We Might Regret This: The Filthy, Honest Gem You’ll Actually Remember

We Might Regret This is the sort of series the BBC normally commissions only after a three-year workshop on feelings, four diversity taskforces and a stern email from HR. Instead, someone clearly slipped through a script that’s filthy, sharp and actually funny – and then had the nerve to put a tetraplegic woman front and centre without turning her into a walking, talking charity appeal.  


Freya, a thirty‑something Canadian artist who can’t move her arms or legs, moves to London for love and ends up in a flat that feels like a cross between a romcom and a care rota spreadsheet. She shacks up with Abe, a straight‑laced bankruptcy lawyer in midlife crisis mode, whose idea of danger is buying non‑refundable train tickets and dating someone half his age who uses a wheelchair.  


Because life is cruel and social care budgets are apparently written on the back of a napkin, Freya needs a full‑time personal assistant and can’t find one who isn’t useless, deranged or both. So she does the only sane insane thing: she hires Jo, her chaotic best mate. That single decision turns a friendship into a job, a job into emotional warfare, and a modern London flat into a high‑voltage three‑way between love, labour and who’s emptying the catheter tonight.  

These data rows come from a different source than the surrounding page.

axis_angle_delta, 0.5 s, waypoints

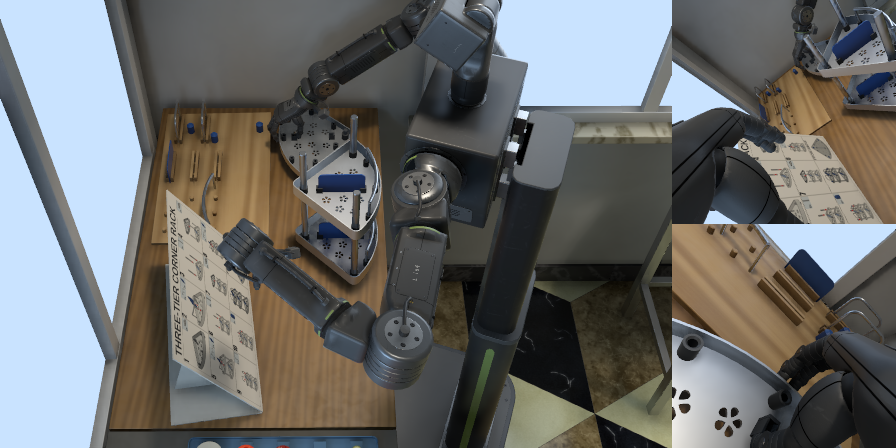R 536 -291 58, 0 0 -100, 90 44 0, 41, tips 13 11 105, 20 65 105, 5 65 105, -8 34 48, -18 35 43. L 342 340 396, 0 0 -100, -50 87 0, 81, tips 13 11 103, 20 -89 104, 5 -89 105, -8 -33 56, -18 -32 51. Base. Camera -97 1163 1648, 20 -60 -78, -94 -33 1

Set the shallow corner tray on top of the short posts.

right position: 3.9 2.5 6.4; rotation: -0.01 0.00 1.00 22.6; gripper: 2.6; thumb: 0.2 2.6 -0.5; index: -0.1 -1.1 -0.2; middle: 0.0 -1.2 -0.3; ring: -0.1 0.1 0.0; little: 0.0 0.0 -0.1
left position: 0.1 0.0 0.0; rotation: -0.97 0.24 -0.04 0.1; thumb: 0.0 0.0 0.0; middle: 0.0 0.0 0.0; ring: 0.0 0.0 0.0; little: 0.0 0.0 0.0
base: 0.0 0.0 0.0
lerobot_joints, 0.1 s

In most TV drama, disability means slow violins, wet eyes and the sort of dialogue that sounds like it was tested on a focus group made entirely of scented candles. Here, Freya isn’t “bravely overcoming” anything; she’s trying not to murder her PA, navigating intrusive modelling gigs, and weaponising sarcasm like a guided missile. The show literally opens with a bowel‑care scene on the toilet and then escalates into a deranged “solidarity” moment involving gloves, lube and a gesture of equality that would make a broadcaster spontaneously combust. It’s not tastefully inspirational. It’s properly obscene, uncomfortable and human.  


Kyla Harris, who actually uses a wheelchair and co‑writes the thing, spends half the series firebombing the shallow “representation” circus. At one point she muses on disability “having a moment” while considering doing body‑positivity modelling just to pay the rent. You can almost hear a thousand diversity officers dropping their clipboards as the show skewers tokenistic inclusion with more precision than a Top Gear power lap.  


Orbiting this gloriously toxic duo is a supporting cast of beautiful disasters. Abe, the older lawyer, is visibly in love with Freya but permanently looks like a man who bought an electric car and just discovered there are no chargers in his postcode. Jane, the ex‑wife, delivers weapon‑grade one‑liners while coolly assessing her husband’s new partner as “half my age, in a wheelchair,” like she’s reviewing a badly specced company car. Their son Levi is 28 going on 12, claiming “twenty‑eight is a notoriously hard age for a little boy” while failing at adulthood like it’s an Olympic event.  


Then there’s Ty, the “well‑meaning but incompetent” PA who manages to be both invaluable and completely wrong for the job at the same time – imagine giving a golden retriever the keys to a hospital. Guest stars drift in for PA training workshops that look like a cross between army boot camp, HR onboarding and a hostage negotiation; you laugh, then feel slightly guilty, then laugh again, which is exactly the point.  


While lesser comedies pratfall around with canned laughter and safe jokes, We Might Regret This quietly builds a full, messy world in tight episodes and then doubles down with a second run that actually has something to say about care, dependence and how utterly stupid we are with the people we love. It’s not as gag‑dense as Catastrophe or Motherland, but what it loses in sheer joke volume it wins back in brutal honesty, filth and the kind of detail that feels nicked from real life rather than a BBC workshop whiteboard.  


If most disability stories are a beige hybrid stuck in eco‑mode, this is a slightly battered V8 with hand controls and no traction control, piloted by someone who’s decided that, wheelchair or not, she’s overtaking. Will you regret watching it? Not a chance. You’ll regret all the other safe, soft, focus‑grouped wallpaper that calls itself television while this lot is out there throwing gloves, lube and hard truths at the screen.